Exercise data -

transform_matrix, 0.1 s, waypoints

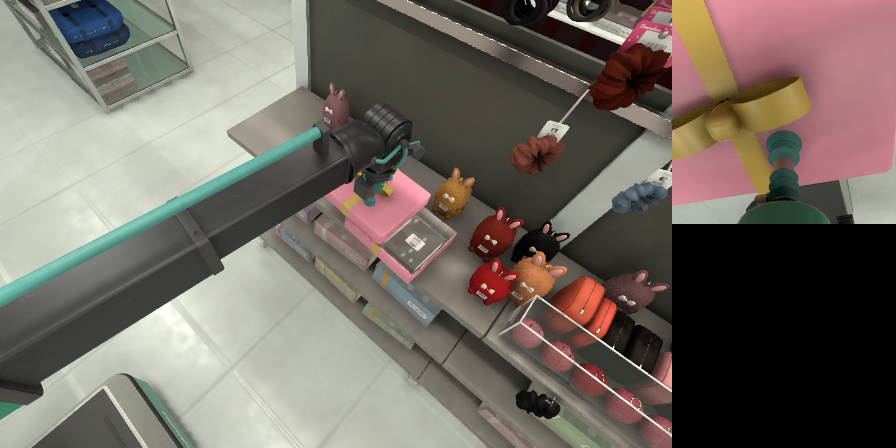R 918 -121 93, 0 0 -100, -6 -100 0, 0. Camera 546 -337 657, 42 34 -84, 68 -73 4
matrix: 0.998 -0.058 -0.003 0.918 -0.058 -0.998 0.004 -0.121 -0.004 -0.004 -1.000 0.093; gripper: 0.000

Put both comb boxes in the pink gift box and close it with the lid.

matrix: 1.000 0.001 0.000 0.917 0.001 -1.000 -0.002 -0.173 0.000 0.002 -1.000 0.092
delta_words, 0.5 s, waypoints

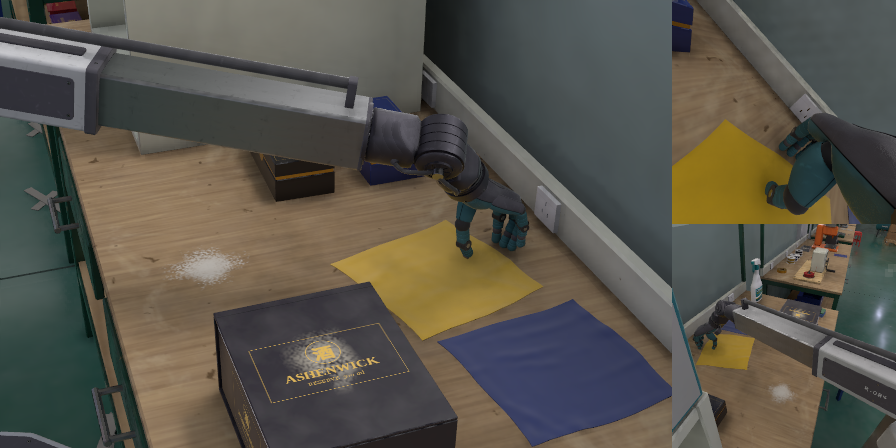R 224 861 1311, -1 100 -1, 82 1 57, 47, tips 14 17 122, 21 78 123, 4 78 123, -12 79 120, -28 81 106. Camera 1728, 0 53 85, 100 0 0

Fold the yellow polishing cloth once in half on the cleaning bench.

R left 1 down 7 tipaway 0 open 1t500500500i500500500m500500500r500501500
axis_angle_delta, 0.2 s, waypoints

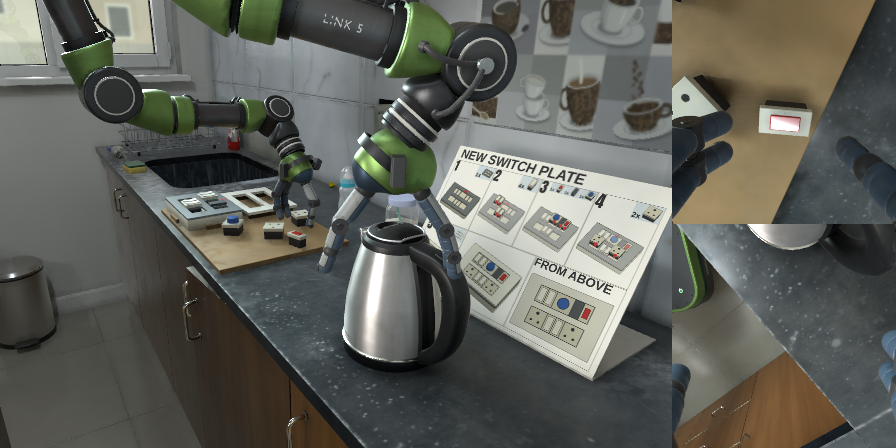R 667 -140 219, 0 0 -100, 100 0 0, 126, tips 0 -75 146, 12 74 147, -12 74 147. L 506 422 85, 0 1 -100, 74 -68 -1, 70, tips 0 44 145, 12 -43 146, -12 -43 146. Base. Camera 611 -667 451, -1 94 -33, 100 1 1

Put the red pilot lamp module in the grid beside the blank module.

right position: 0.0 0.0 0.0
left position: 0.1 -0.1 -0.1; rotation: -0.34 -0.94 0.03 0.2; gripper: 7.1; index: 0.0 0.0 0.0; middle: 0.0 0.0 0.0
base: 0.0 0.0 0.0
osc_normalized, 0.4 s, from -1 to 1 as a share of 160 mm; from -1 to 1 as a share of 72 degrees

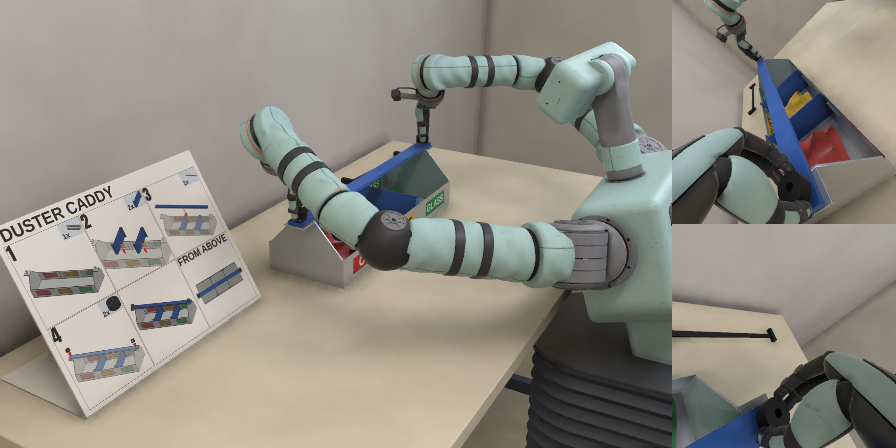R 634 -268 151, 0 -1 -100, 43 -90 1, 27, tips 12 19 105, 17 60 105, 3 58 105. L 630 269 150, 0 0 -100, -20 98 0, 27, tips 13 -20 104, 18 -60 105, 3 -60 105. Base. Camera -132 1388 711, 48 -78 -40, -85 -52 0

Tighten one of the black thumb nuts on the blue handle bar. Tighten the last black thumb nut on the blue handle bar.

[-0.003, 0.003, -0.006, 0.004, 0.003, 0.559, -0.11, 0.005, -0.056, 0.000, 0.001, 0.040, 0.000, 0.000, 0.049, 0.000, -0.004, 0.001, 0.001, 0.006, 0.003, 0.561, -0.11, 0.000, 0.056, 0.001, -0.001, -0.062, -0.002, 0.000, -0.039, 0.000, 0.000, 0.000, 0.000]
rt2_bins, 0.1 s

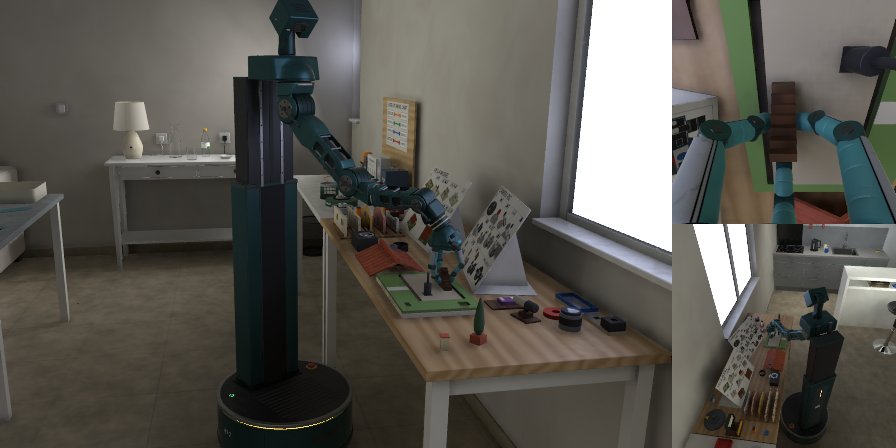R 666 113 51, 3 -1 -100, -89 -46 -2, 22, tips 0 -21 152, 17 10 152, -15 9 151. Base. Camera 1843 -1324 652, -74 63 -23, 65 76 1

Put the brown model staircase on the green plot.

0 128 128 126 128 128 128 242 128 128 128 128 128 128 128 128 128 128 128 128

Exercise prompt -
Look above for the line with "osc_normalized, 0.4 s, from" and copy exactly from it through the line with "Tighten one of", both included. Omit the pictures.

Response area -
osc_normalized, 0.4 s, from -1 to 1 as a share of 160 mm; from -1 to 1 as a share of 72 degrees

R 634 -268 151, 0 -1 -100, 43 -90 1, 27, tips 12 19 105, 17 60 105, 3 58 105. L 630 269 150, 0 0 -100, -20 98 0, 27, tips 13 -20 104, 18 -60 105, 3 -60 105. Base. Camera -132 1388 711, 48 -78 -40, -85 -52 0

Tighten one of the black thumb nuts on the blue handle bar. Tighten the last black thumb nut on the blue handle bar.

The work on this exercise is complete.